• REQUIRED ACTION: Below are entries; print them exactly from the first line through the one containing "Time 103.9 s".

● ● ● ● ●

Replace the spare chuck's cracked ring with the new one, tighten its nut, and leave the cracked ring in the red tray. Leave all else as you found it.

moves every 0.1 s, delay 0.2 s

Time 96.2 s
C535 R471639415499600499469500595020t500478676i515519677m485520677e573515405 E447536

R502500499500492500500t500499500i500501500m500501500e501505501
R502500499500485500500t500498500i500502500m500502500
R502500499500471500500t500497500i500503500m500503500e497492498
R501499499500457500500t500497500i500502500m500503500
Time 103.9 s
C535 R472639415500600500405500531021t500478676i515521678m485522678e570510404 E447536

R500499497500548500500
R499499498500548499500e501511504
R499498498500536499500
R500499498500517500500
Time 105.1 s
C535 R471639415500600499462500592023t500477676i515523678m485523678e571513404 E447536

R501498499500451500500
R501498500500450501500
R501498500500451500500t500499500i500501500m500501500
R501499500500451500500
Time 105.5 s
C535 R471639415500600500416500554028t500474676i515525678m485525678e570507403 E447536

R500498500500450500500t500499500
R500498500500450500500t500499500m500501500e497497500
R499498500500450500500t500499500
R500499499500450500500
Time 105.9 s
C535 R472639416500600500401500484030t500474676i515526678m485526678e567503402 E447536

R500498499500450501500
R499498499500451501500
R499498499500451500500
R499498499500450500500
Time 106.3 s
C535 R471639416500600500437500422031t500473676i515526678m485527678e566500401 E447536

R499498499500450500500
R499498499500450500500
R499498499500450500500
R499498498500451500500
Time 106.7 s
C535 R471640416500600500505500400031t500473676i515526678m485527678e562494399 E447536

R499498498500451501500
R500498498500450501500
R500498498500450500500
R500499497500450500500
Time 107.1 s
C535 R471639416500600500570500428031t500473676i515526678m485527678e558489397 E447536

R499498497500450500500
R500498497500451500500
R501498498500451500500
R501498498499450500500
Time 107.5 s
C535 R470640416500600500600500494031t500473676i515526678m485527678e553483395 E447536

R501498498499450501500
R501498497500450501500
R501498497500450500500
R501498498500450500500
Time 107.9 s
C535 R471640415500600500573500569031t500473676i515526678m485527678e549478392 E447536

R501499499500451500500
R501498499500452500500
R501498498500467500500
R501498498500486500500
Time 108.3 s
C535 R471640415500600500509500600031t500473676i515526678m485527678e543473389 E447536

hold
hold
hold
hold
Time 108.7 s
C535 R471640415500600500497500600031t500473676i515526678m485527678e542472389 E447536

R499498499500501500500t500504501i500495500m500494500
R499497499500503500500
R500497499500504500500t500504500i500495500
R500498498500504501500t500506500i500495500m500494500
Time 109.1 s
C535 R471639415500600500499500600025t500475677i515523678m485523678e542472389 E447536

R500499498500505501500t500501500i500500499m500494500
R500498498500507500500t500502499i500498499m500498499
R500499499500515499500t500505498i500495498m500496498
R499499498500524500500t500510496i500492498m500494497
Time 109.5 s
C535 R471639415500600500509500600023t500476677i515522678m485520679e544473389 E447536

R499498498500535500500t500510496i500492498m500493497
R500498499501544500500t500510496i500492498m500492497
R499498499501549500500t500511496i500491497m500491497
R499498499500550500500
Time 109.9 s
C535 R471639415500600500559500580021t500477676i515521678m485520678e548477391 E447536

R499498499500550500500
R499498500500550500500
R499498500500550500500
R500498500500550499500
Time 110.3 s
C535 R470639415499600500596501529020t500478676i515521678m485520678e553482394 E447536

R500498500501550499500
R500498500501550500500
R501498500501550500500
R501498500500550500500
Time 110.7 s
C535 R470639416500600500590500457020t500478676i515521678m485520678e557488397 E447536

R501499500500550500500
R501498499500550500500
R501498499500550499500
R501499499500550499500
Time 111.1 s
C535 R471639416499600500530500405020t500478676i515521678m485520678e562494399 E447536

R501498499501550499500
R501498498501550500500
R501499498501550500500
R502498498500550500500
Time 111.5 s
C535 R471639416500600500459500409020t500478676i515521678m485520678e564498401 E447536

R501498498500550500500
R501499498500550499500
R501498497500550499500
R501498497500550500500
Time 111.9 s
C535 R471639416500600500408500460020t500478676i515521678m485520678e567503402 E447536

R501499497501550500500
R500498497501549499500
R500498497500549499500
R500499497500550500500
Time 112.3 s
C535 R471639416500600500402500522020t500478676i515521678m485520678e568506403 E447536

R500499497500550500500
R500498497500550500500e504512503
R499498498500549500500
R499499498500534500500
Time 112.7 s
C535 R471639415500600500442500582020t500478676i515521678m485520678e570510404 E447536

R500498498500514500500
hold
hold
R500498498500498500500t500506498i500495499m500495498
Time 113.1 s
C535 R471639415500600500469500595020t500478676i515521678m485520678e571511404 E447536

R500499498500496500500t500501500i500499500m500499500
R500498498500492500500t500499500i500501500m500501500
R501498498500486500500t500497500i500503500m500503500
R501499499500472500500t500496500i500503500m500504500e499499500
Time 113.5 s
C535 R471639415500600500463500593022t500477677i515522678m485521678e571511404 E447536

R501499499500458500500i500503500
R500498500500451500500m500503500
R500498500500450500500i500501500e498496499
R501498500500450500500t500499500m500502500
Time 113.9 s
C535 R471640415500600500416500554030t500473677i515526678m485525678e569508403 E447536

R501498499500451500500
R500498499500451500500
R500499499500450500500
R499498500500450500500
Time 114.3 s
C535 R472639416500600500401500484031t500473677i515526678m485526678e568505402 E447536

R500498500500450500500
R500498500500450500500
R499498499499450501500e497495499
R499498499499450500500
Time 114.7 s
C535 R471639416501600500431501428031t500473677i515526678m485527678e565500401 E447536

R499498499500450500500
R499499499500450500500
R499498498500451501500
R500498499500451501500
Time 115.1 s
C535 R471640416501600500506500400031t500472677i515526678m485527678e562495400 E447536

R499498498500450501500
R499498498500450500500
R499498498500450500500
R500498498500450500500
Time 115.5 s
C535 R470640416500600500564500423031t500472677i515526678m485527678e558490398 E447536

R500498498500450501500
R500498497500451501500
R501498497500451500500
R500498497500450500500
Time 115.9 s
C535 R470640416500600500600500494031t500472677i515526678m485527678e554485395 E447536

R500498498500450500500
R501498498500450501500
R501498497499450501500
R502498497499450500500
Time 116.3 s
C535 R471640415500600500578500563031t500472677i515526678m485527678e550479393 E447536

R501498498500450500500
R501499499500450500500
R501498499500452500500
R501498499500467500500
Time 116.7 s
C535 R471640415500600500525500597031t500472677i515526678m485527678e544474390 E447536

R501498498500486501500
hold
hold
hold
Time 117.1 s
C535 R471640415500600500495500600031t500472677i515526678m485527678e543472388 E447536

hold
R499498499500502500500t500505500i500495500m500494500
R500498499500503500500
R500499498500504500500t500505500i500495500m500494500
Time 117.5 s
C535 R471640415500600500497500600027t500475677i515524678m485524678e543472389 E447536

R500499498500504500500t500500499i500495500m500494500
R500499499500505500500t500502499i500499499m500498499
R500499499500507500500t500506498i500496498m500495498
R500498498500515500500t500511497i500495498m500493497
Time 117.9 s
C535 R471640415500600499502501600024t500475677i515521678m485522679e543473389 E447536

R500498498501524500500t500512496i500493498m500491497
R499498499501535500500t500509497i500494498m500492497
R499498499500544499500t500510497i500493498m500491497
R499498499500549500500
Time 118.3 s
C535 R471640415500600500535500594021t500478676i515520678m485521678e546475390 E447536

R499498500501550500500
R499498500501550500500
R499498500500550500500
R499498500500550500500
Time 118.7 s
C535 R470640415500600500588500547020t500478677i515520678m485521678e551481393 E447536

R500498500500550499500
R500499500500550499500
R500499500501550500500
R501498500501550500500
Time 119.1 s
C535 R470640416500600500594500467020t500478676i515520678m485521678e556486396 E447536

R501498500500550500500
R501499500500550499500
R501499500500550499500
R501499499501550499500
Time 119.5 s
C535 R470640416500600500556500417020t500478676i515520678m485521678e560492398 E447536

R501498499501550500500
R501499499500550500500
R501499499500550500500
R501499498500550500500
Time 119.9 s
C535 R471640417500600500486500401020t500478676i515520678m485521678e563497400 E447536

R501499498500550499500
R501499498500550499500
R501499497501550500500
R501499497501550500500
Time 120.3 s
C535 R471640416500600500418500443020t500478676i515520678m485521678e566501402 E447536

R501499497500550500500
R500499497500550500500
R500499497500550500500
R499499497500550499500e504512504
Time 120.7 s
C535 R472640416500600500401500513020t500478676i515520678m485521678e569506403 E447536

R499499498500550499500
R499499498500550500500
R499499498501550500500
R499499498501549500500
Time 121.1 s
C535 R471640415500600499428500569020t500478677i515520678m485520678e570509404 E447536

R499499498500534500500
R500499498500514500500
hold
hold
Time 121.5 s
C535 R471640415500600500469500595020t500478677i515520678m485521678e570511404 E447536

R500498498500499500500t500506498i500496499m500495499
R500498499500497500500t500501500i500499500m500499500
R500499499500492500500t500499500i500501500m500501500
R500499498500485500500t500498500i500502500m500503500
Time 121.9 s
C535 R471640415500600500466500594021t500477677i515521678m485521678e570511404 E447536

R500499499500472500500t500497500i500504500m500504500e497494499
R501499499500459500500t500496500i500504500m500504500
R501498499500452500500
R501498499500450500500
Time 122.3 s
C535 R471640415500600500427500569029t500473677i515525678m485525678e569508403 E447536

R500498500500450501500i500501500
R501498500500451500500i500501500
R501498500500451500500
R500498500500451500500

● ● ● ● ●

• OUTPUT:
Replace the spare chuck's cracked ring with the new one, tighten its nut, and leave the cracked ring in the red tray. Leave all else as you found it.

moves every 0.1 s, delay 0.2 s

Time 96.2 s
C535 R471639415499600499469500595020t500478676i515519677m485520677e573515405 E447536

R502500499500492500500t500499500i500501500m500501500e501505501
R502500499500485500500t500498500i500502500m500502500
R502500499500471500500t500497500i500503500m500503500e497492498
R501499499500457500500t500497500i500502500m500503500
Time 103.9 s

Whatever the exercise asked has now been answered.